/SelfMedMAE

Code for ISBI 2023 paper "Self Pre-training with Masked Autoencoders for Medical Image Classification and Segmentation"

Primary LanguagePythonApache License 2.0Apache-2.0

SelfMedMAE: Self Pre-training with Masked Autoencoders for Medical Image Analysis

Preparation

  1. Install PyTorch, timm and MONAI.
  2. Download the BTCV and MSD_BraTS data.
  3. Install Wandb for logging and visualizations.

Stage 1: MAE Pre-Training

The run scripts are in directory scripts

python main.py \
        configs/mae3d_btcv_1gpu.yaml \
        --mask_ratio=0.125 \
        --run_name='mae3d_sincos_vit_base_btcv_mr125'

The default configurations are set in configs/mae3d_btcv_1gpu.yaml. You can overwrite the configurations by passing arguments with the corresponding key names through the command line, e.g., mask_ratio. We use Wandb to monitor the training process and visualize the masked reconstruction. During the training, the output including checkpoints and Wandb local files are all stored in the specified output_dir value in the configurations.
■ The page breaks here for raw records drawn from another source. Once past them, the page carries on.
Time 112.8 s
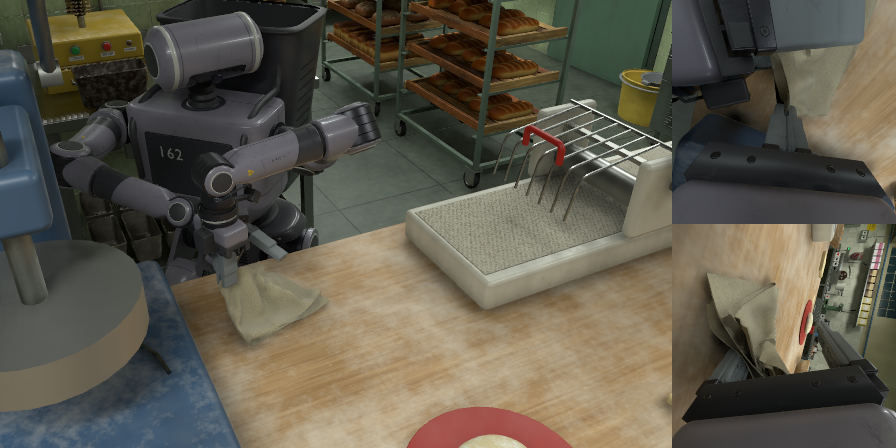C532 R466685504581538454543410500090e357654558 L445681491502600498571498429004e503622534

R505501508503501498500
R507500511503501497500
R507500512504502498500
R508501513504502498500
The core MAE codes locate in lib/models/mae3d.py.

Stage 2: UNETR Fine-tuning

The run scripts is in directory scripts

python main.py \
        configs/unetr_btcv_1gpu.yaml \
        --lr=3.44e-2 \
        --batch_size=6 \
        --run_name=unetr3d_vit_base_btcv_lr3.44e-2_mr125_10ke_pretrain_5000e \
        --pretrain=$YOUR Pre-Trained MAE Checkpoint$

The core UNETR codes locate in lib/models/unetr3d.py.